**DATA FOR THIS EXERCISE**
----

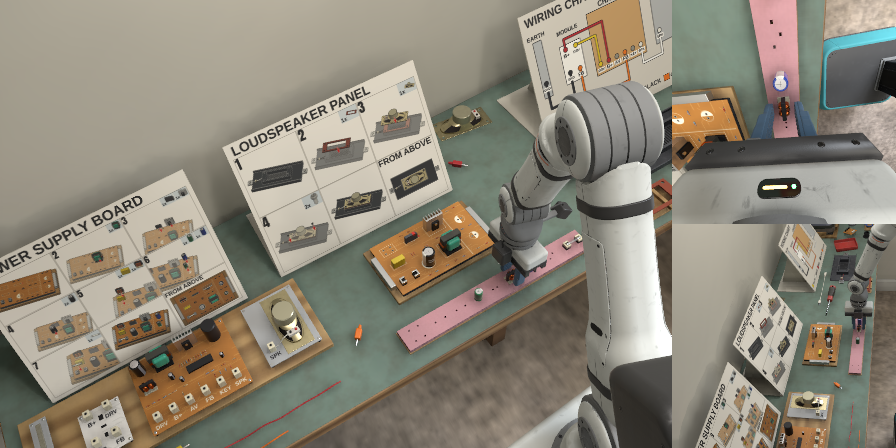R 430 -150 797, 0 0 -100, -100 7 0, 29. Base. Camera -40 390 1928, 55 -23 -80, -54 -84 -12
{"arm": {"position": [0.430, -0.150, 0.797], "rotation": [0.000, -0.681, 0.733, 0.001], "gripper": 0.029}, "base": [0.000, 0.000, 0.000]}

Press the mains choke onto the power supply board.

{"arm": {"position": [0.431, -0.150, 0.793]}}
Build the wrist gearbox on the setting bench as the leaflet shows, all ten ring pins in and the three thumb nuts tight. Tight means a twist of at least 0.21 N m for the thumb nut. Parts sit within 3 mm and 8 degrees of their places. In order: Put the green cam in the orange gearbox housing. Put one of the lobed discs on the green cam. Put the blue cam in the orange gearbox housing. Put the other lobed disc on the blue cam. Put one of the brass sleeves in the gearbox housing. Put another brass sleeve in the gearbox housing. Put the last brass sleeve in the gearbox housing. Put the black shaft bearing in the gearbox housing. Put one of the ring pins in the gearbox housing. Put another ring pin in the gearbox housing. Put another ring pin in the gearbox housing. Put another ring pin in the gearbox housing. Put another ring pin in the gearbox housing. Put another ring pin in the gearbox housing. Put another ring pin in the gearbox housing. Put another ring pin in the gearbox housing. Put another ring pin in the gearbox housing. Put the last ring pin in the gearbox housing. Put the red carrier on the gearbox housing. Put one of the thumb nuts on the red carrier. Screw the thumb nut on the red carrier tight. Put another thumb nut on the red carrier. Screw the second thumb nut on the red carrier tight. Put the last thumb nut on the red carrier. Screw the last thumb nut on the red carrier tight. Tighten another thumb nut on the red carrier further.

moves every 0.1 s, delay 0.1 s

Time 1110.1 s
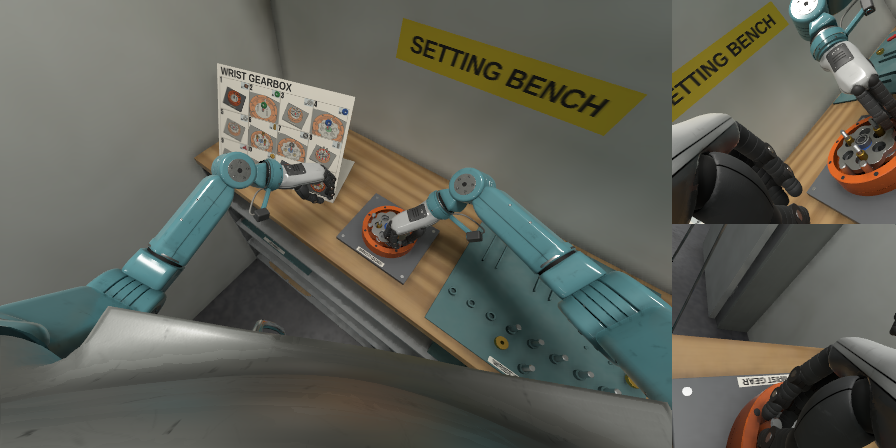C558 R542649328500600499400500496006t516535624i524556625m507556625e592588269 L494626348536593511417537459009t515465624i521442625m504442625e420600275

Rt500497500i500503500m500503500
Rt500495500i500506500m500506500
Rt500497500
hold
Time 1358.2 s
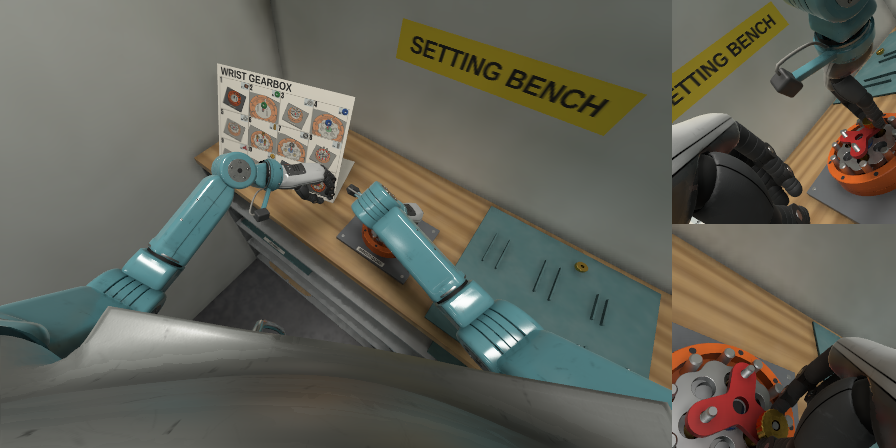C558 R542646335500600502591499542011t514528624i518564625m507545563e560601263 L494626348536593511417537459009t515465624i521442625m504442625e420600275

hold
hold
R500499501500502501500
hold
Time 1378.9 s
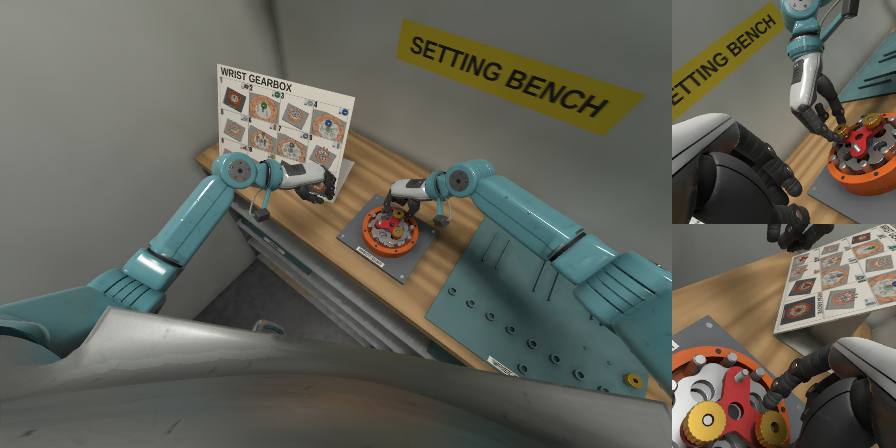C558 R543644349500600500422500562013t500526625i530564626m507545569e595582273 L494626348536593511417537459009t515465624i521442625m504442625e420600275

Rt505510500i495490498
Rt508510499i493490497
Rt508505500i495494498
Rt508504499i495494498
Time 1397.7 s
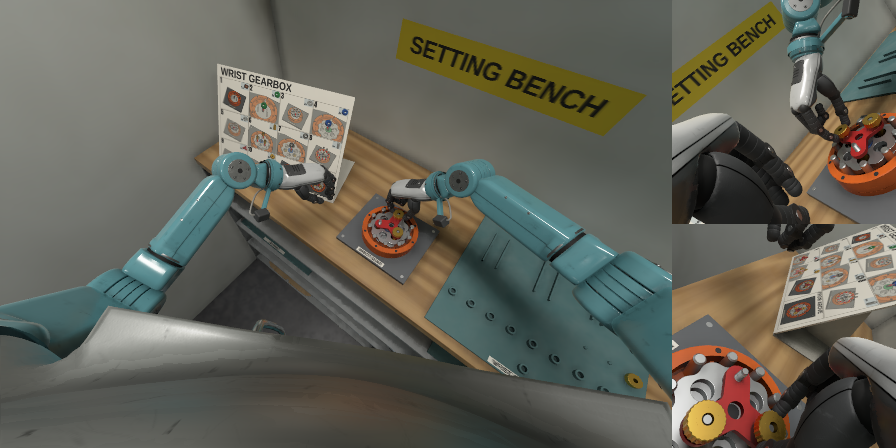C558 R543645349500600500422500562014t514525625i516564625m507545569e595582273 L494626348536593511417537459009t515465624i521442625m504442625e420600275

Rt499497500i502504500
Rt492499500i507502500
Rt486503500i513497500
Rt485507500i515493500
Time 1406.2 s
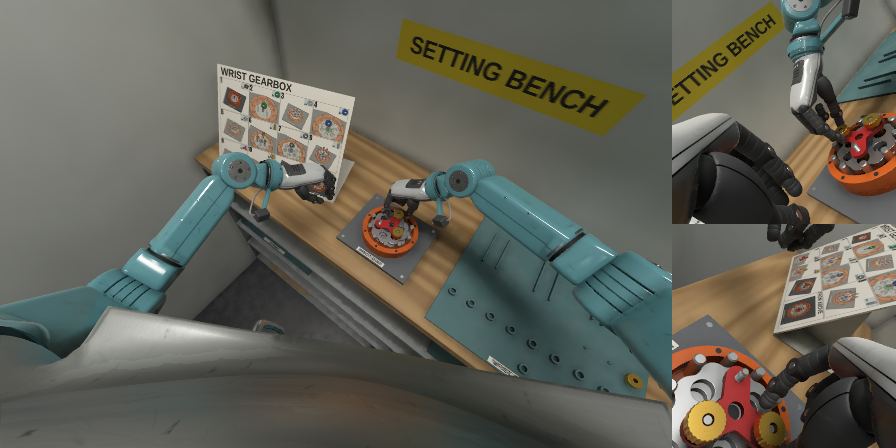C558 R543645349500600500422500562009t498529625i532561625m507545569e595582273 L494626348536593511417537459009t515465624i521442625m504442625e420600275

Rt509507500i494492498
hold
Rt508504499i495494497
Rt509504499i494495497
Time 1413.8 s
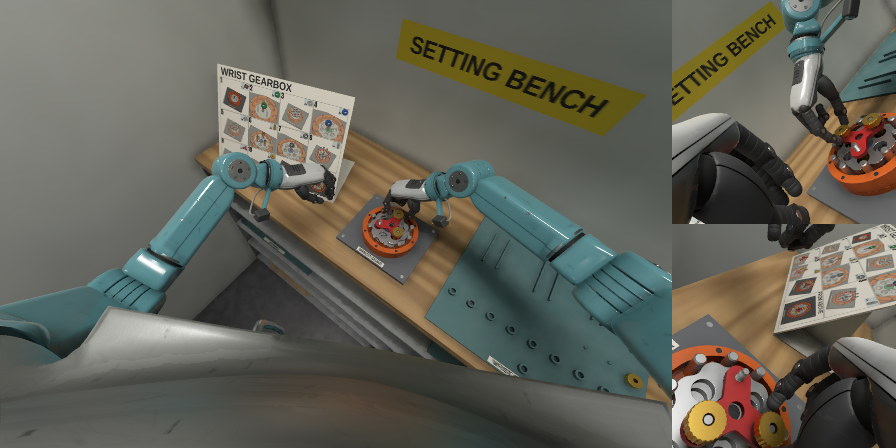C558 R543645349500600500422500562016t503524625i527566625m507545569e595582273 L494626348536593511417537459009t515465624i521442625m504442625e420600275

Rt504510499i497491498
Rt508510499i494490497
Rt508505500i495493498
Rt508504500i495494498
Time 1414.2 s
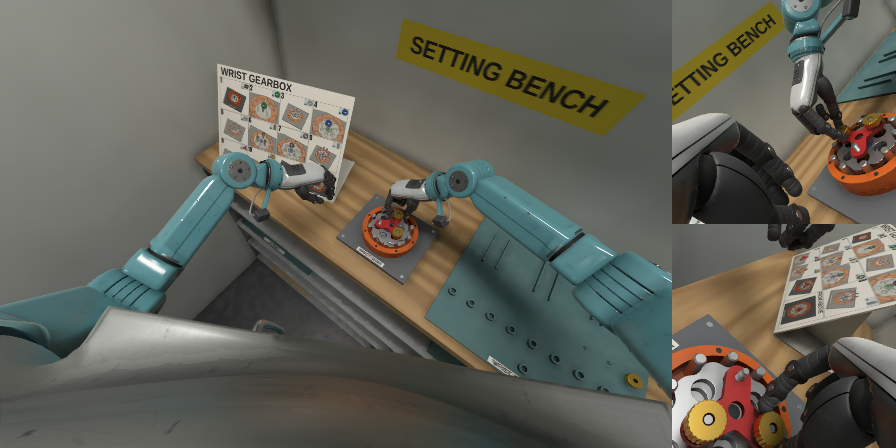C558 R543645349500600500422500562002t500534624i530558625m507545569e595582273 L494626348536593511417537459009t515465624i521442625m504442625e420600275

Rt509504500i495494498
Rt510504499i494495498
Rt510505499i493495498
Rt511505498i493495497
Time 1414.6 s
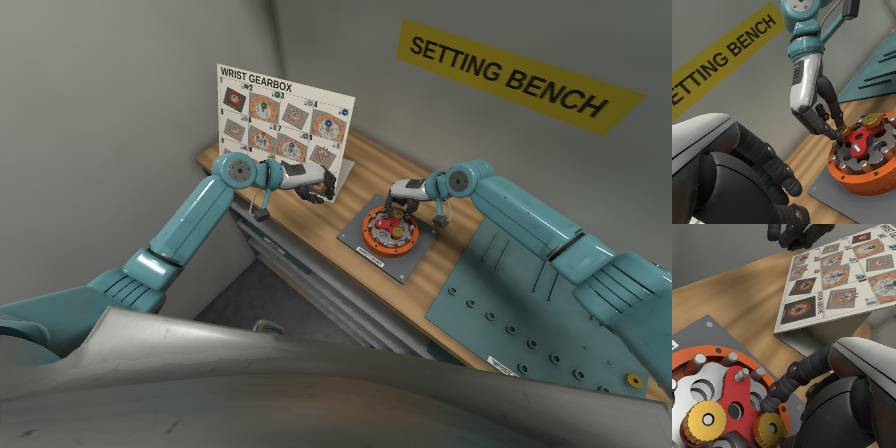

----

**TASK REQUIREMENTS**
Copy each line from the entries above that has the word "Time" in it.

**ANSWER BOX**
Time 1110.1 s
Time 1358.2 s
Time 1378.9 s
Time 1397.7 s
Time 1406.2 s
Time 1413.8 s
Time 1414.2 s
Time 1414.6 s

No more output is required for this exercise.